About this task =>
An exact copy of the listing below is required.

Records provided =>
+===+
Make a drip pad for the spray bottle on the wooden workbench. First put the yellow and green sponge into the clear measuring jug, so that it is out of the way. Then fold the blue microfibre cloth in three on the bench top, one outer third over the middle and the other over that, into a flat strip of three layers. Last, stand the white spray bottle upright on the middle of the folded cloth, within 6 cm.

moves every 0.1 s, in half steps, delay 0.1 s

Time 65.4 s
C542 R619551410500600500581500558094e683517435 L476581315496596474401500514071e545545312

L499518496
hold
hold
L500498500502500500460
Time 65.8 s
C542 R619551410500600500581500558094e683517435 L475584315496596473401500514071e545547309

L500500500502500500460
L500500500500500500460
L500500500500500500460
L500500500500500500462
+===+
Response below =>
Make a drip pad for the spray bottle on the wooden workbench. First put the yellow and green sponge into the clear measuring jug, so that it is out of the way. Then fold the blue microfibre cloth in three on the bench top, one outer third over the middle and the other over that, into a flat strip of three layers. Last, stand the white spray bottle upright on the middle of the folded cloth, within 6 cm.

moves every 0.1 s, in half steps, delay 0.1 s

Time 65.4 s
C542 R619551410500600500581500558094e683517435 L476581315496596474401500514071e545545312

L499518496
hold
hold
L500498500502500500460
Time 65.8 s
C542 R619551410500600500581500558094e683517435 L475584315496596473401500514071e545547309

L500500500502500500460
L500500500500500500460
L500500500500500500460
L500500500500500500462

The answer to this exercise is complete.